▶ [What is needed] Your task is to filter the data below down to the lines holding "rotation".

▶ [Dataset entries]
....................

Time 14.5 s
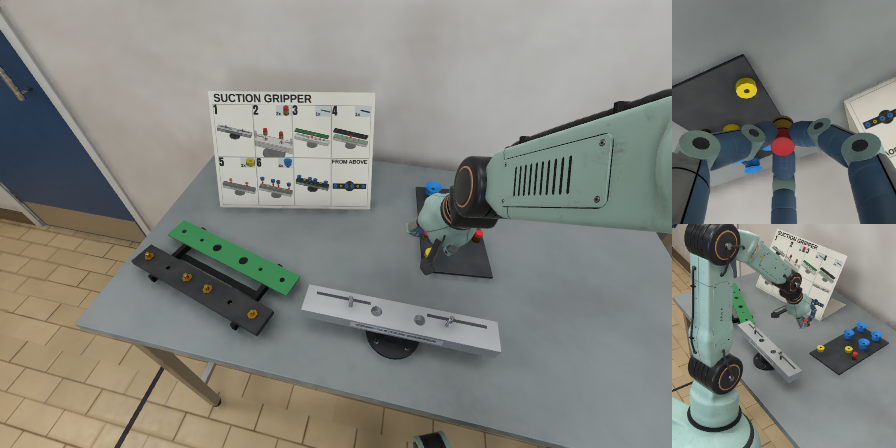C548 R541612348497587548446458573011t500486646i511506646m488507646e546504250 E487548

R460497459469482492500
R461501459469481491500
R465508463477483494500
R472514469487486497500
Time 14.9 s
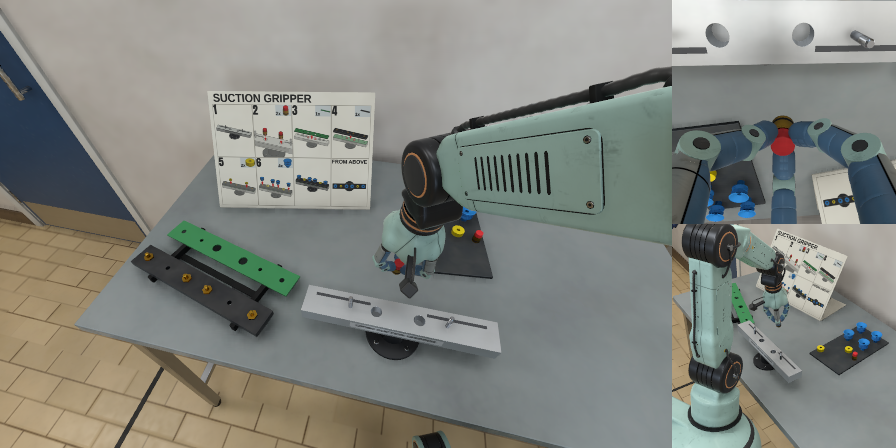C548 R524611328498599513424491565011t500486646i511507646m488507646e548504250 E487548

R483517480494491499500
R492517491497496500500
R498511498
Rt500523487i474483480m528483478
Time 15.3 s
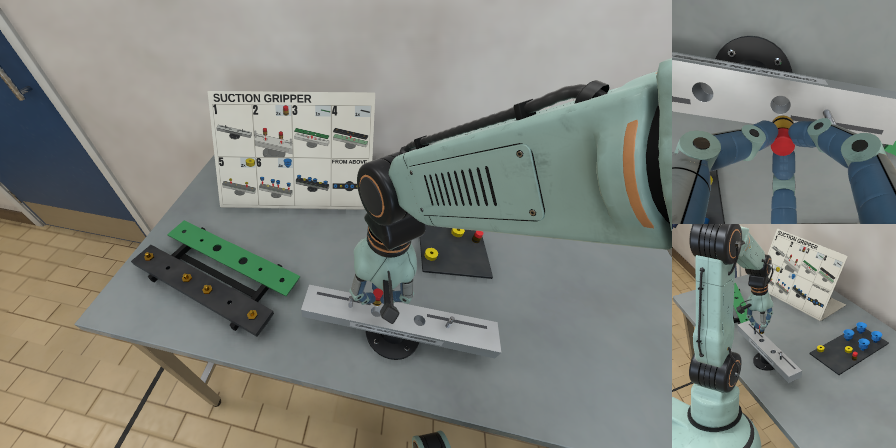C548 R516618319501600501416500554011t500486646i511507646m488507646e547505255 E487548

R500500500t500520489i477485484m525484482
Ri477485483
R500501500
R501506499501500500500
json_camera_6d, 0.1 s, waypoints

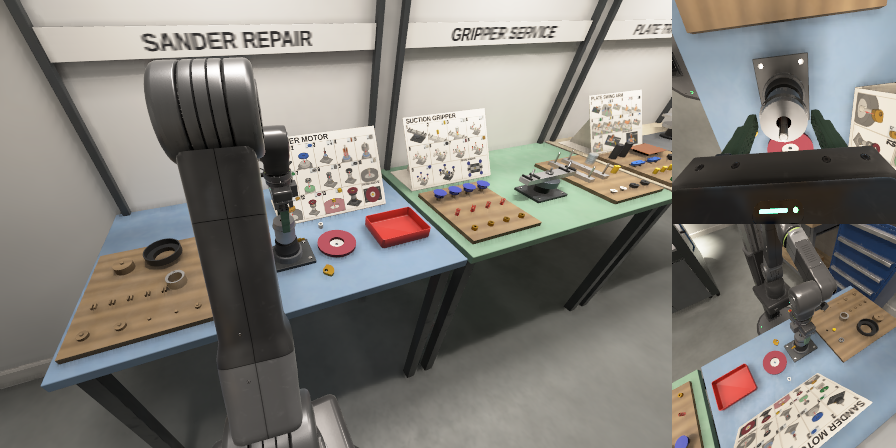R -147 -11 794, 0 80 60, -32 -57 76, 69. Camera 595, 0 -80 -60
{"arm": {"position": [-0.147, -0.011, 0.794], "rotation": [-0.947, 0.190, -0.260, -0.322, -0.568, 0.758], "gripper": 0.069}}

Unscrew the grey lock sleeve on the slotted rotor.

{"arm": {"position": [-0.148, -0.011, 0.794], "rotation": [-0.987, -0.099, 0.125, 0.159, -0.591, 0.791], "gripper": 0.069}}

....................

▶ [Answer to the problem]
{"arm": {"position": [-0.147, -0.011, 0.794], "rotation": [-0.947, 0.190, -0.260, -0.322, -0.568, 0.758], "gripper": 0.069}}
{"arm": {"position": [-0.148, -0.011, 0.794], "rotation": [-0.987, -0.099, 0.125, 0.159, -0.591, 0.791], "gripper": 0.069}}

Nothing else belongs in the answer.